Tribunal judiciaire de Bourg-en-Bresse, 20 janvier 2025, RG n° 23/00481
Tribunal judiciaire de Bourg-en-Bresse, 20 janvier 2025, RG n° 23/00481

Type de juridiction : Tribunal judiciaire

Juridiction : Tribunal judiciaire de Bourg-en-Bresse

Thématique : Contrôle URSSAF : Validité des Redressements et Mandat Implicite d’Expertise-Comptable

Résumé

Procédure

La société [P] a introduit un recours le 7 juillet 2023, avec une plaidoirie prévue pour le 28 octobre 2024. Le délibéré, initialement fixé au 16 décembre 2024, a été prorogé au 20 janvier 2025.

Exposé du litige

Un contrôle URSSAF a été effectué sur la société [P] pour les années 2018 à 2020, entraînant une lettre d’observations datée du 23 juillet 2021, mentionnant six chefs de redressement pour un montant total de 65.252 € en cotisations.
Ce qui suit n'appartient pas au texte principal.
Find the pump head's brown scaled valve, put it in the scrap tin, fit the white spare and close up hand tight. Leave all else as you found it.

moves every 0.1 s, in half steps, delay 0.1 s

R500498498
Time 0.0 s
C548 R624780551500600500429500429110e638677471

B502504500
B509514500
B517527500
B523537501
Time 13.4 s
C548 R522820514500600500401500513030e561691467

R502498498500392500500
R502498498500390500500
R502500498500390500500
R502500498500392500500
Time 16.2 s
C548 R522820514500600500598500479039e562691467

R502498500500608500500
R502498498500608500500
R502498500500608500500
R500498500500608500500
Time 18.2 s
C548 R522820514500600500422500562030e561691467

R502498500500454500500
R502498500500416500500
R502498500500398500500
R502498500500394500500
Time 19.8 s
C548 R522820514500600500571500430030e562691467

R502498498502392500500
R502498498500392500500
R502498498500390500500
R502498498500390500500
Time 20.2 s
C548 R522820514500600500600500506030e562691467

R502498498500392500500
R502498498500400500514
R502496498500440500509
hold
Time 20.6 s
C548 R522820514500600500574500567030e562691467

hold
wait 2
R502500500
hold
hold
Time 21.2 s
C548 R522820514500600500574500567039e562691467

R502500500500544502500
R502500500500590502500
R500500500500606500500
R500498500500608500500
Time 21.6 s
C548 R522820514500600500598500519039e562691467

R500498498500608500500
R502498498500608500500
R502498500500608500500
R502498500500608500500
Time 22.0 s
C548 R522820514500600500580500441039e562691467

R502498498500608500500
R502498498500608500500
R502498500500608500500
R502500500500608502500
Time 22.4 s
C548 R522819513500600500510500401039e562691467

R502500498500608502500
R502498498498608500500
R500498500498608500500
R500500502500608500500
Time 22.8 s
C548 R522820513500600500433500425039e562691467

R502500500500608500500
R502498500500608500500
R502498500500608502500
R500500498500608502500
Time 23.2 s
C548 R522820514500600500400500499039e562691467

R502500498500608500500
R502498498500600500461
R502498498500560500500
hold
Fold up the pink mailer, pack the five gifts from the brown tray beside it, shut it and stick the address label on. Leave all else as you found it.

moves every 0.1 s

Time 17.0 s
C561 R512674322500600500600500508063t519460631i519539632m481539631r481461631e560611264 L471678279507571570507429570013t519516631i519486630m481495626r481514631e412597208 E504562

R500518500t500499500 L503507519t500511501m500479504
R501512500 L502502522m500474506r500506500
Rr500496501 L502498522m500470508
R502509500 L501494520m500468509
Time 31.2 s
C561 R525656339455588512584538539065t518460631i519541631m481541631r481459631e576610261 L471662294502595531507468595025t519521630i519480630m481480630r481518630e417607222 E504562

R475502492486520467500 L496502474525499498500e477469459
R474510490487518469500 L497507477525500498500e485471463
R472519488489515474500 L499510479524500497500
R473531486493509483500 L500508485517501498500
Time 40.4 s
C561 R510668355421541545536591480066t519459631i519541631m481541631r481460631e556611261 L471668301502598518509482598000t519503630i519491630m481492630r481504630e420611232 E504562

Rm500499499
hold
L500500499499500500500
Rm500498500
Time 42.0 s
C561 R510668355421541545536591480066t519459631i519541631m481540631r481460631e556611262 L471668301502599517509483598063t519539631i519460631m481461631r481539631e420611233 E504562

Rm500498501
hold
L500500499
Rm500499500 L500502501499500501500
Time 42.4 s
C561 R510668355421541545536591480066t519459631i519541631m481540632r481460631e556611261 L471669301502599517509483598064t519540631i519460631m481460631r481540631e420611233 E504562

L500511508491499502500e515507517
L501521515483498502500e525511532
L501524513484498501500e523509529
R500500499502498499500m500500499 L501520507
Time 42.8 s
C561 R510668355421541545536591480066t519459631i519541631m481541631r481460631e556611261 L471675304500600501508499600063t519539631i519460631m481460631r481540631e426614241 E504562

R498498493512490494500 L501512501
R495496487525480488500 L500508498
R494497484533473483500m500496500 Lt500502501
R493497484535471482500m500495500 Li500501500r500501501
Une mise en demeure de payer de 71.231 € a été adressée à la société le 12 janvier 2022. La société a contesté ce redressement auprès de la commission de recours amiable, qui a partiellement donné raison à la société en annulant un des chefs de redressement.

Recours au tribunal

La société [P] a saisi le tribunal judiciaire de Bourg-en-Bresse le 11 juillet 2023, demandant l’annulation du contrôle et des redressements, ainsi que le déboutement de l’URSSAF de ses demandes. L’URSSAF a, de son côté, demandé le déboutement de la société et le paiement de 70.024 € pour rappel de cotisations.

Arguments de la société [P]

La société [P] a soutenu que l’URSSAF avait violé ses droits en obtenant des documents par l’intermédiaire d’un cabinet d’expertise-comptable sans son accord. Elle a également contesté la justification des chefs de redressement, arguant que certains montants correspondaient à des frais professionnels.

Arguments de l’URSSAF

L’URSSAF a rétorqué que la société [P] avait la possibilité de consulter la charte du cotisant et que le cabinet d’expertise-comptable avait un mandat implicite pour agir en son nom. Elle a également affirmé que les chefs de redressement étaient justifiés et que la société n’avait pas fourni les pièces justificatives demandées.

Recevabilité du recours

Le tribunal a jugé le recours recevable, notant que la commission de recours amiable avait été saisie sur l’ensemble des redressements, même si elle n’avait statué que sur certains d’entre eux. Les délais de saisine n’ont pas été contestés.

Sur la procédure de contrôle

Le tribunal a examiné la régularité du contrôle, concluant que le cabinet d’expertise-comptable avait un mandat tacite pour transmettre les documents à l’URSSAF. Il a également jugé que la liste des documents consultés était suffisante et que l’accès à la charte du cotisant avait été correctement mentionné.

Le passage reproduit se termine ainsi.